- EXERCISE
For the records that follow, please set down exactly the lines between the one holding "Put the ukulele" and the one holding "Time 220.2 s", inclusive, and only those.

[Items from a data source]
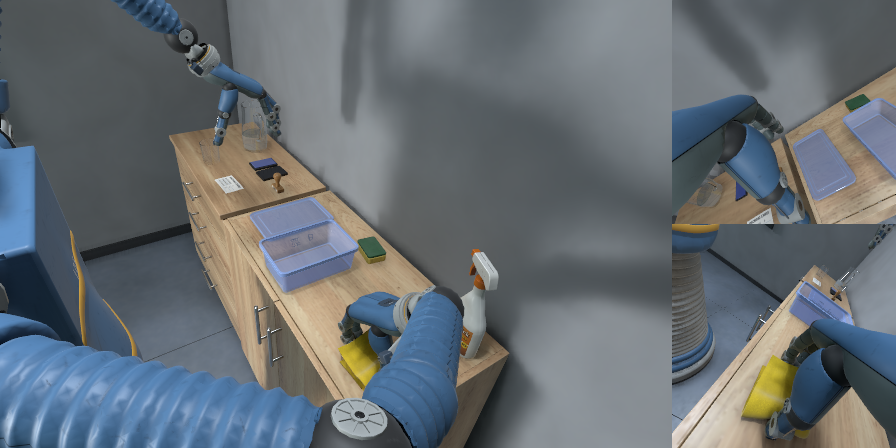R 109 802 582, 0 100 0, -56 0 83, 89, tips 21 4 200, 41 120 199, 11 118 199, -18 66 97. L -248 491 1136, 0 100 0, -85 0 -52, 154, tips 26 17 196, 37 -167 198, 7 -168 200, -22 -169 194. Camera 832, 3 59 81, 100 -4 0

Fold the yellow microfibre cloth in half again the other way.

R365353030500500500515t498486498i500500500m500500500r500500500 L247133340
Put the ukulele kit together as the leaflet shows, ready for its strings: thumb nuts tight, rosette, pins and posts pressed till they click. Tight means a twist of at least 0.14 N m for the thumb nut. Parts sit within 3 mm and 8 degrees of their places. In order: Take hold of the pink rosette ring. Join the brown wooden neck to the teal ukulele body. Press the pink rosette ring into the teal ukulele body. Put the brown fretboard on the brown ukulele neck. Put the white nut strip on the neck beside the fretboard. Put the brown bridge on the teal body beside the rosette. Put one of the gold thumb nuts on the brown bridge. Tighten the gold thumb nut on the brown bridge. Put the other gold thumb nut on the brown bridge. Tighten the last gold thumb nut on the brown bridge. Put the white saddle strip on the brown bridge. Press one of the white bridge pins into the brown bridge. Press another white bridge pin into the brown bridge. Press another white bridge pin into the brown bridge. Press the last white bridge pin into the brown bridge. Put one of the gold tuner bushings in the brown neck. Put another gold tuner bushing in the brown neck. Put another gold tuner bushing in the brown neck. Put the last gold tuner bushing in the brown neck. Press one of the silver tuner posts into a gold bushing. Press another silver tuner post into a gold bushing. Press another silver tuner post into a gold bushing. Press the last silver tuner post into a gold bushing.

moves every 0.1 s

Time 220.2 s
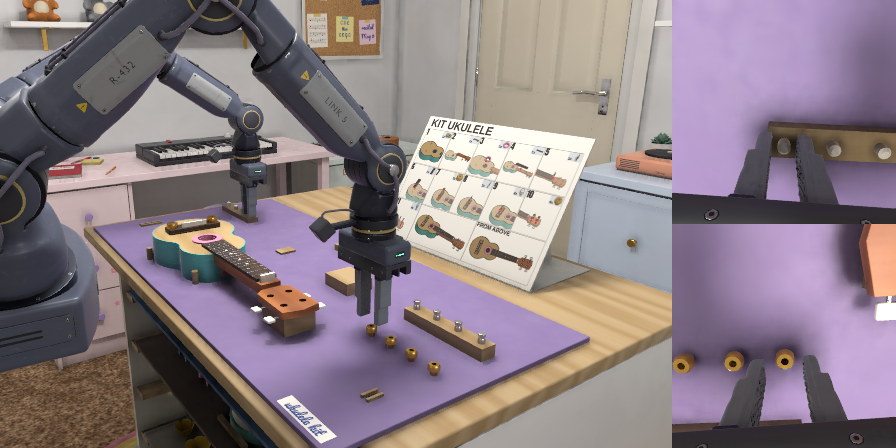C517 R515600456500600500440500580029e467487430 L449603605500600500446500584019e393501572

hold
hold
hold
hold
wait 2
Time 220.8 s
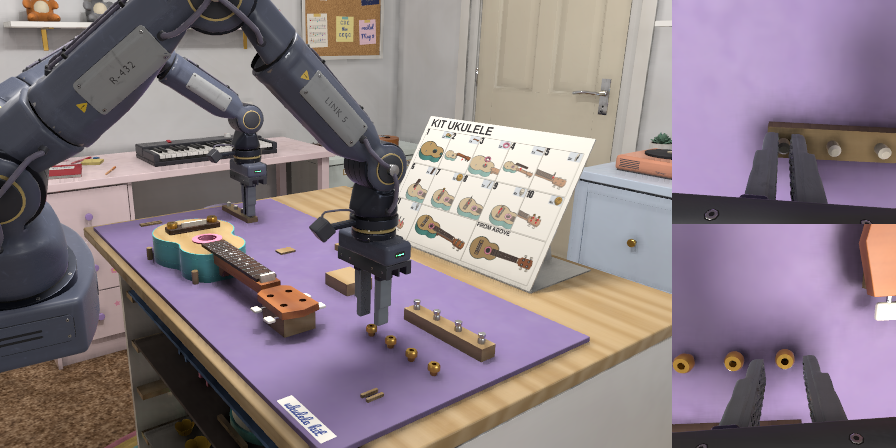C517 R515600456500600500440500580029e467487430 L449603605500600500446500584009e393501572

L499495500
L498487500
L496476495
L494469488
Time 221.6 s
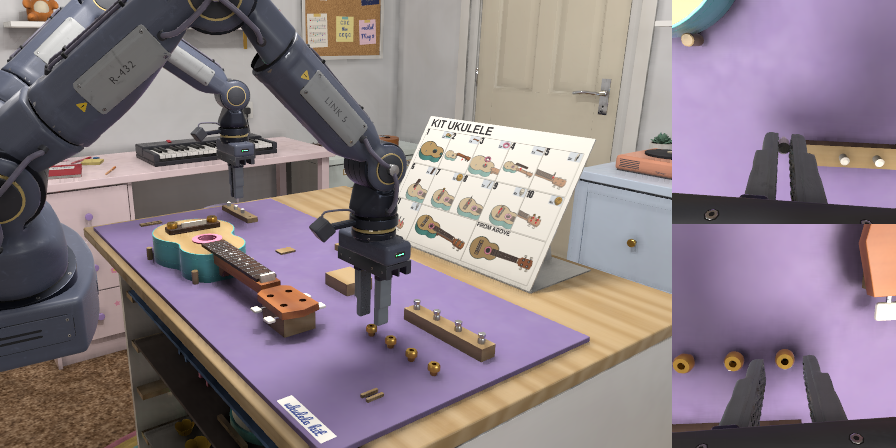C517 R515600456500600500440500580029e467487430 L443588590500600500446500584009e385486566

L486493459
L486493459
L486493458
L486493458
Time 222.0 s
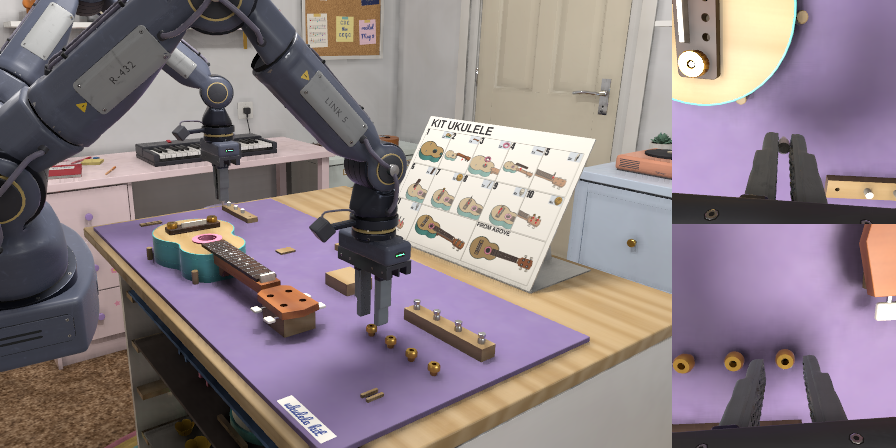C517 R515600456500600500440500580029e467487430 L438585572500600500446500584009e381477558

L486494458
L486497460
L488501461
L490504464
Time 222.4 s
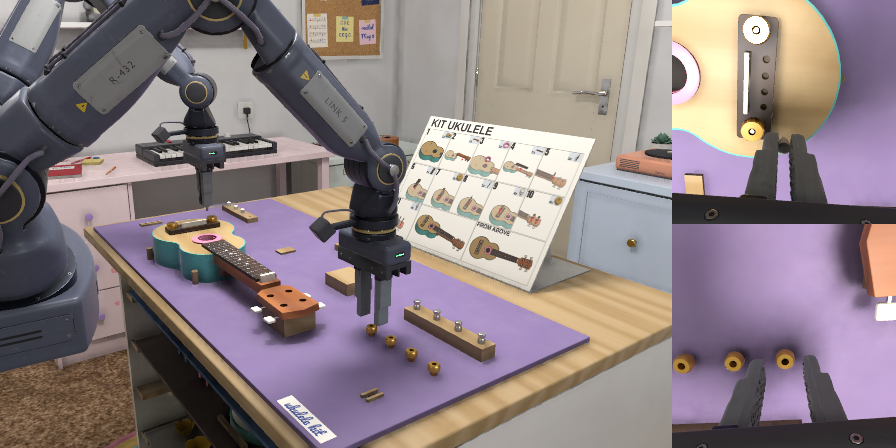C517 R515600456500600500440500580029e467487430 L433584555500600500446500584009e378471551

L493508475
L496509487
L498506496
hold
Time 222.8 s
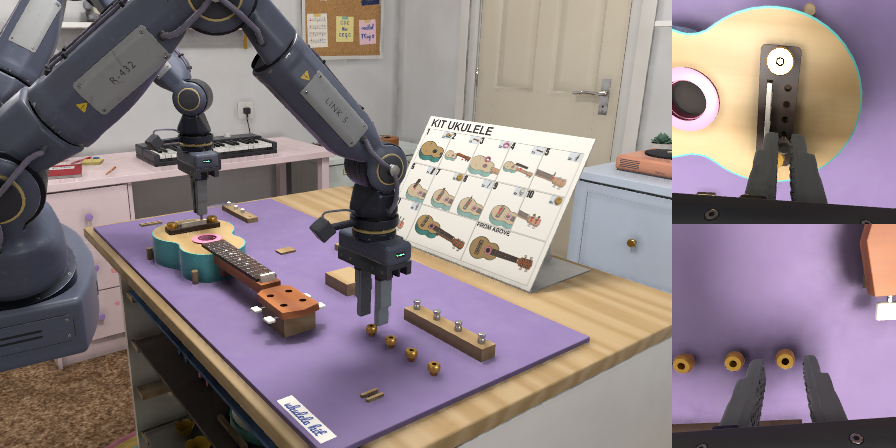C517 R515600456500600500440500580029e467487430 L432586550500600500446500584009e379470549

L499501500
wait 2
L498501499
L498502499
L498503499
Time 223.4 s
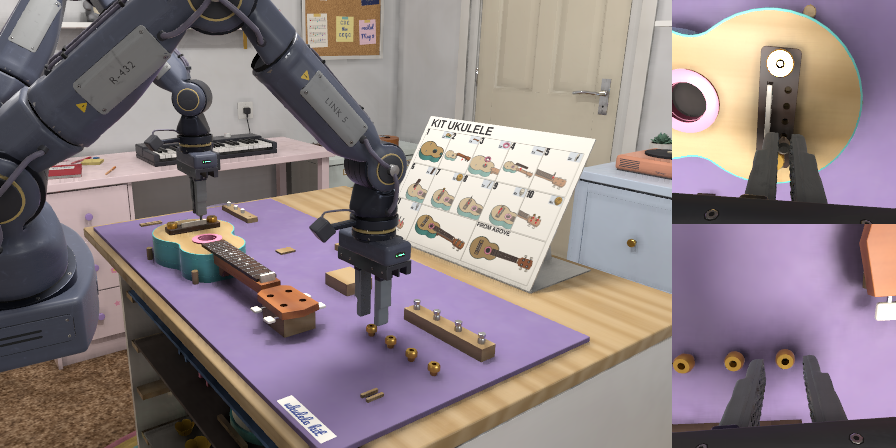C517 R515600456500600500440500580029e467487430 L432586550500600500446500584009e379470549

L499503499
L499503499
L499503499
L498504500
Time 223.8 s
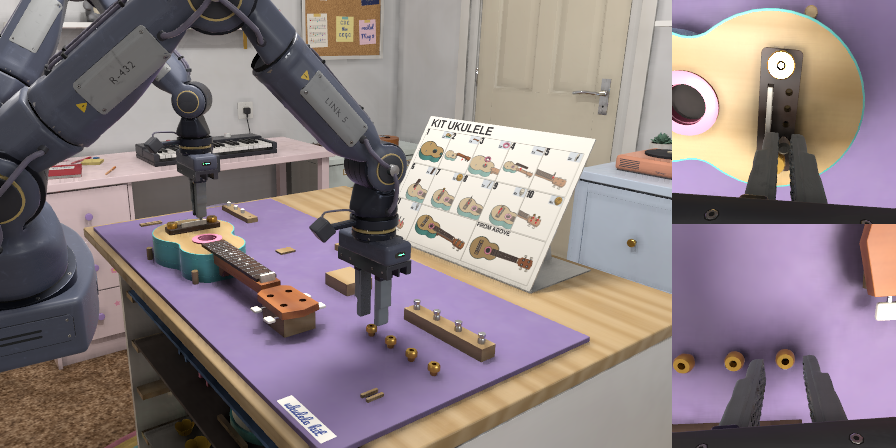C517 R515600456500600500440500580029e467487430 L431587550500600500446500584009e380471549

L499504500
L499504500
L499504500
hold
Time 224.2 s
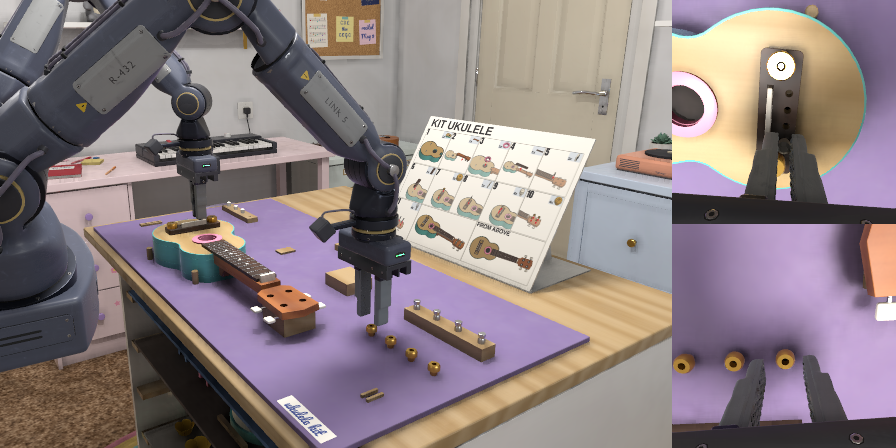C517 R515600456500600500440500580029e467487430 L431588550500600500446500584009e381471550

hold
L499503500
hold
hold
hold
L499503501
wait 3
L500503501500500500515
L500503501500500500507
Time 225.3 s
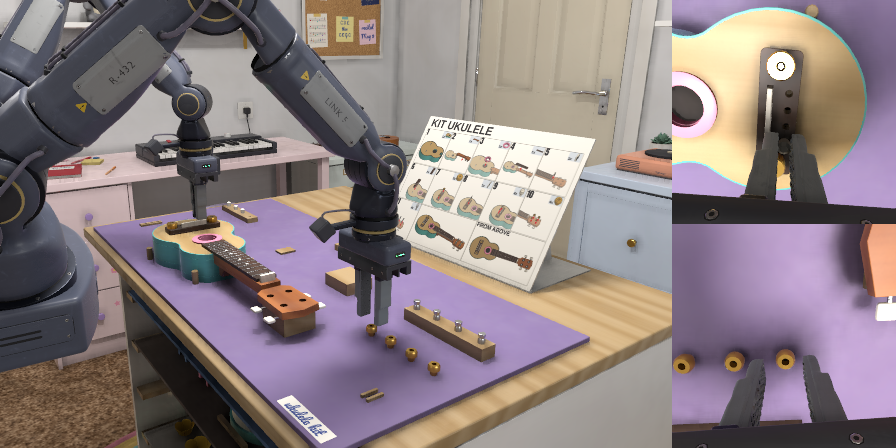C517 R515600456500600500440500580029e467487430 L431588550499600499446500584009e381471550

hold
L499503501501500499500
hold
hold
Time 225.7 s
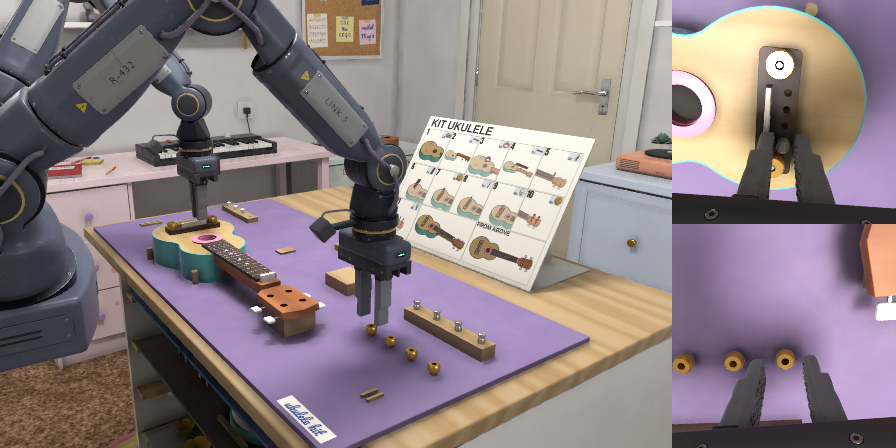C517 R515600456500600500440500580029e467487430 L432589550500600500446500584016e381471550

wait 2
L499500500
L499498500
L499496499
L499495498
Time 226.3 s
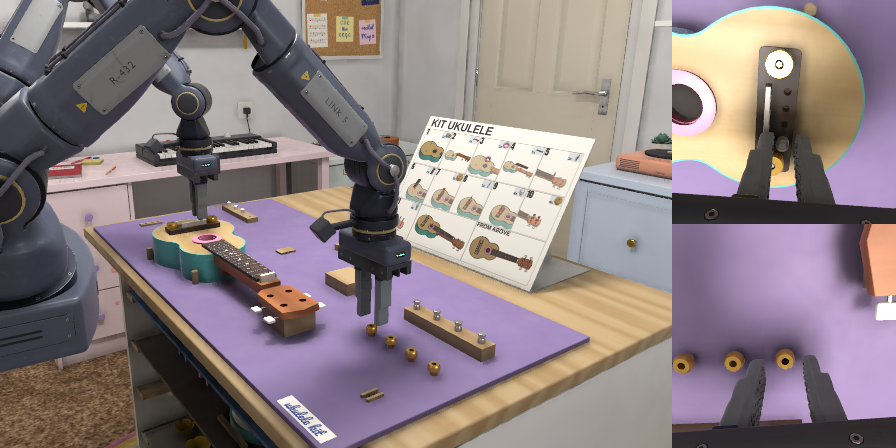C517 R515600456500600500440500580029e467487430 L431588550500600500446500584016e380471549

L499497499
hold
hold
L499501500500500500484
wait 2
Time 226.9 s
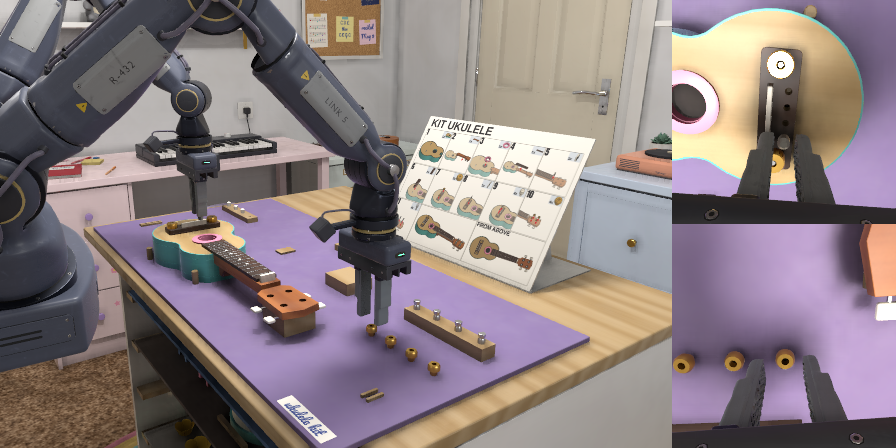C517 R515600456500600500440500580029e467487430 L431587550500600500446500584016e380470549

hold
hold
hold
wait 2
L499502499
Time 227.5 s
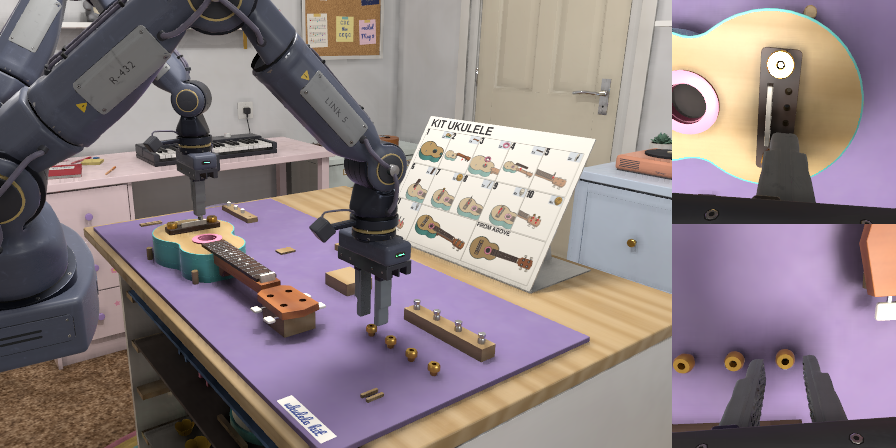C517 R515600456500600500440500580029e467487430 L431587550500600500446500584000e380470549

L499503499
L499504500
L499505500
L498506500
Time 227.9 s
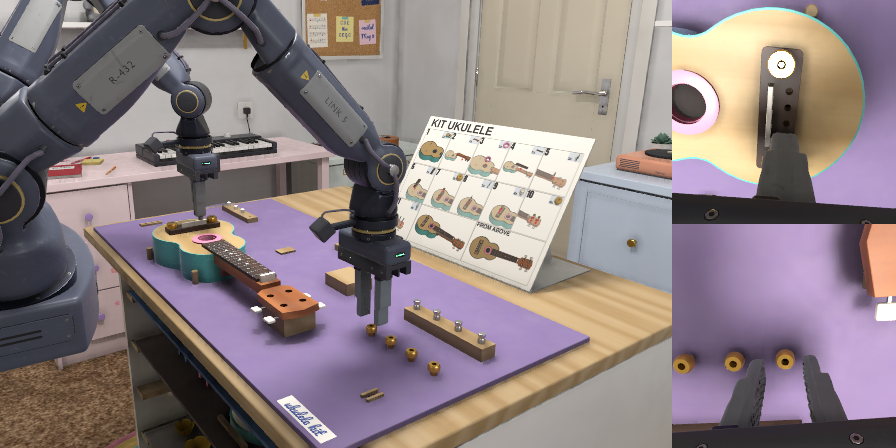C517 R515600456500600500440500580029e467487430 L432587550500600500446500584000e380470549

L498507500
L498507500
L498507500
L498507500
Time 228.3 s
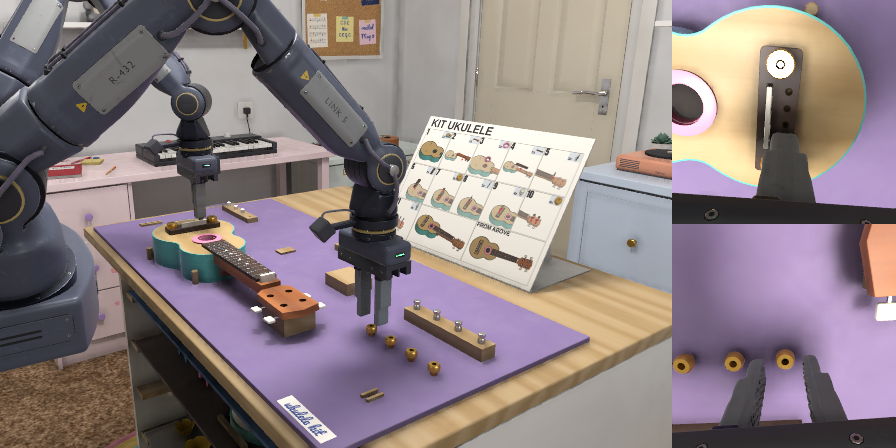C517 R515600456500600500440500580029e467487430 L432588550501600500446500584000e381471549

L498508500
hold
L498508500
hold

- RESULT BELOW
Put the ukulele kit together as the leaflet shows, ready for its strings: thumb nuts tight, rosette, pins and posts pressed till they click. Tight means a twist of at least 0.14 N m for the thumb nut. Parts sit within 3 mm and 8 degrees of their places. In order: Take hold of the pink rosette ring. Join the brown wooden neck to the teal ukulele body. Press the pink rosette ring into the teal ukulele body. Put the brown fretboard on the brown ukulele neck. Put the white nut strip on the neck beside the fretboard. Put the brown bridge on the teal body beside the rosette. Put one of the gold thumb nuts on the brown bridge. Tighten the gold thumb nut on the brown bridge. Put the other gold thumb nut on the brown bridge. Tighten the last gold thumb nut on the brown bridge. Put the white saddle strip on the brown bridge. Press one of the white bridge pins into the brown bridge. Press another white bridge pin into the brown bridge. Press another white bridge pin into the brown bridge. Press the last white bridge pin into the brown bridge. Put one of the gold tuner bushings in the brown neck. Put another gold tuner bushing in the brown neck. Put another gold tuner bushing in the brown neck. Put the last gold tuner bushing in the brown neck. Press one of the silver tuner posts into a gold bushing. Press another silver tuner post into a gold bushing. Press another silver tuner post into a gold bushing. Press the last silver tuner post into a gold bushing.

moves every 0.1 s

Time 220.2 s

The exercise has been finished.